The alternative does not waive complex intellectual property rules, but merely clarifies how governments can issue compulsory licenses for patents, already permitted within TRIPS. In doing so, the suggested alternative is introducing more cumbersome rules, none of which are required under TRIPS. These additional rules would make an already complex global regime more unwieldy.

And while the proposed alternative would cover COVID-19 vaccines, it seeks to postpone decisions about whether COVID-19 tests and treatments should be included.

Instead, the U.K. should ensure that any outcome at WTO is a genuine waiver of intellectual property rules that impede wider access to tests, treatments, and vaccines.  

The U.K.’s obstructive role is coming at a time when the omicron virus variant and its subvariants are fast spreading to more countries. Since the onset of the pandemic, some 15 million people have died due to COVID-19. Fewer than 18% of people in low-income countries have received even one dose of any vaccine. In May, new COVID-19 weekly infections increased in many parts of the world. Weekly deaths in the African region jumped by 48%.

Let’s look at COVID-19 testing. Domestically, the U.K. government stopped distributing free rapid COVID-19 tests on April 1, drawing widespread criticism. The health and economic ramifications of this regressive move, especially on those living in poverty and people with disabilities, are yet to be fully researched, but could be severe.

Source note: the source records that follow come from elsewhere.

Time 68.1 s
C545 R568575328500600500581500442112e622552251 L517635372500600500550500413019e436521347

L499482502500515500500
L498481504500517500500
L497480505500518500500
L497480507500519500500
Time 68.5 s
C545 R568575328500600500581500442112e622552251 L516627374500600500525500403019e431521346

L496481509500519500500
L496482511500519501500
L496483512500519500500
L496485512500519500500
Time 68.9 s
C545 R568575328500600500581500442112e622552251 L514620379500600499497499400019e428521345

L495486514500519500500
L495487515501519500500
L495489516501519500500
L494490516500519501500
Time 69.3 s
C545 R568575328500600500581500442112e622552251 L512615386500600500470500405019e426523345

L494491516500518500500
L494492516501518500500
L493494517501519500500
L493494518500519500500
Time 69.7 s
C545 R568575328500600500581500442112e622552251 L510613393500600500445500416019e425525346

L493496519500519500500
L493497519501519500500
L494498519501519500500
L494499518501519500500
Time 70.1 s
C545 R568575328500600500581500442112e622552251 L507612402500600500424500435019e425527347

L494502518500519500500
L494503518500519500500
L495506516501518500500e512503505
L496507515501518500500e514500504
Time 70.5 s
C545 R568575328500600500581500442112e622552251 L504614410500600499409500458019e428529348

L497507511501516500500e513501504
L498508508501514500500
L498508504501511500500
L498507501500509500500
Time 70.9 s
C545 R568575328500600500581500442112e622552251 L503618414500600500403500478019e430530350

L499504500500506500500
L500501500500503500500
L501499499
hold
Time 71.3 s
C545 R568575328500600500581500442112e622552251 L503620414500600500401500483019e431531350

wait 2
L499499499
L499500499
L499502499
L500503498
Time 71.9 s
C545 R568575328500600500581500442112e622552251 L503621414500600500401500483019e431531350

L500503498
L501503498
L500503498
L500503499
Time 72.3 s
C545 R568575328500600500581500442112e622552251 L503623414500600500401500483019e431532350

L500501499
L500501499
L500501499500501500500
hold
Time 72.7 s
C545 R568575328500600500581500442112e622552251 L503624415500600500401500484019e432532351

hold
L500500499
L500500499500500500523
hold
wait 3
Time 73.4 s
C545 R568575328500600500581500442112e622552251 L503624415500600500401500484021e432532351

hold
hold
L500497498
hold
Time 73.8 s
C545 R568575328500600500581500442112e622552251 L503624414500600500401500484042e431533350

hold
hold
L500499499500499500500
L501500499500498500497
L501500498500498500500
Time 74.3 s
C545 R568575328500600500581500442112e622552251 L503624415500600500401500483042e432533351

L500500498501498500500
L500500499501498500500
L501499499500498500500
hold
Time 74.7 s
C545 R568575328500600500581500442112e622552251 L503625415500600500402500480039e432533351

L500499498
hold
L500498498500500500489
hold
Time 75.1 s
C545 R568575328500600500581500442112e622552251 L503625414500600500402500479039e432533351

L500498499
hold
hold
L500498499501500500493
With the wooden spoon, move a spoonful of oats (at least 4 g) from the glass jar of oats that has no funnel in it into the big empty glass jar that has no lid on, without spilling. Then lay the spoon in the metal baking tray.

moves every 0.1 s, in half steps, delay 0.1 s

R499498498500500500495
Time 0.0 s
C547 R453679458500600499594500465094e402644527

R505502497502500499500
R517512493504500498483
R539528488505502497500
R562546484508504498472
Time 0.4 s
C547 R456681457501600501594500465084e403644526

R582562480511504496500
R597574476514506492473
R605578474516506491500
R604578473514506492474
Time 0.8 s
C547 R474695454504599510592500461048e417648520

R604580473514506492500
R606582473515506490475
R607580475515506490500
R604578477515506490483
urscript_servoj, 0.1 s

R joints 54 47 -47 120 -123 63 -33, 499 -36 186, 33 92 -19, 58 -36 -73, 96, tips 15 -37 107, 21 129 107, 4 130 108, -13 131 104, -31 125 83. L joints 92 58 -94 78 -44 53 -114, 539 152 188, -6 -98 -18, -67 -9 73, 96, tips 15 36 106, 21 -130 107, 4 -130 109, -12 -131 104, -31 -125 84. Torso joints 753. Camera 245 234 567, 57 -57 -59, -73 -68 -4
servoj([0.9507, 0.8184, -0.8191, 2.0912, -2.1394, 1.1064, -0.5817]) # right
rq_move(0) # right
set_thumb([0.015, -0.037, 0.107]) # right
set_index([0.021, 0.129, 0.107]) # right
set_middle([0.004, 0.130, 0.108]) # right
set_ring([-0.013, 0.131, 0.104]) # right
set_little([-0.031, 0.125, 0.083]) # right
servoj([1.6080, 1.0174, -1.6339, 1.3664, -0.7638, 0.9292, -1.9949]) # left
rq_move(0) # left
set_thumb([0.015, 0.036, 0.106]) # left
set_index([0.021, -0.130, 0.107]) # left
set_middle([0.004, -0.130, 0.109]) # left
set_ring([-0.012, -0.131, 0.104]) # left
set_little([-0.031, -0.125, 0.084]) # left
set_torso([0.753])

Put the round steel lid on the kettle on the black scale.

Access to testing in many parts of the world is far worse. Huge disparities in testing have been a continuing feature of the pandemic. The World Health Organization last October found that 6 out of 7 COVID-19 infections in Africa go undetected. Only 70 million COVID-19 tests had been administered on the African continent with a population of 1.3 billion people, while the U.K. had conducted over 280 million tests in a population less than 10% that size.  

To both improve its own COVID-19 testing and testing in other countries, the U.K. should support the waiver to remove intellectual property rules that may lead to higher test prices or that impedes competition. The costs of opposing the waiver and introducing additional rules that undermine the flexibility governments have under TRIPS are significant for the U.K. as well as other countries, especially LMICs.

While spending cuts this year have already hurt low-income households in the U.K., the country has also cut funding for overseas assistance work that affects the ability of LMICs to address COVID-19 and tackle ongoing crises brought on by inflation and higher food and fuel costs.  

Last July, the British government cut its aid budget from 0.7% to 0.5% of its gross national income. More recently, the U.K. halved its contribution to the World Bank’s International Development Association.

These aid cuts make it more important for the U.K. and other high-income countries to support the original waiver proposal, which would help drive down costs, and is especially important to do as the world reels with inflation and a historically high debt crisis.

The U.K. Parliament and the U.K. public should urge the government to reverse course at WTO and work to make tests, treatments, and vaccines more widely available and affordable as new COVID-19 virus variants emerge.

No one country’s people and economy can be fully protected until all countries have the tools to protect themselves against this infectious mutating virus. It bears repeating again and again — the pandemic and its impacts are not over.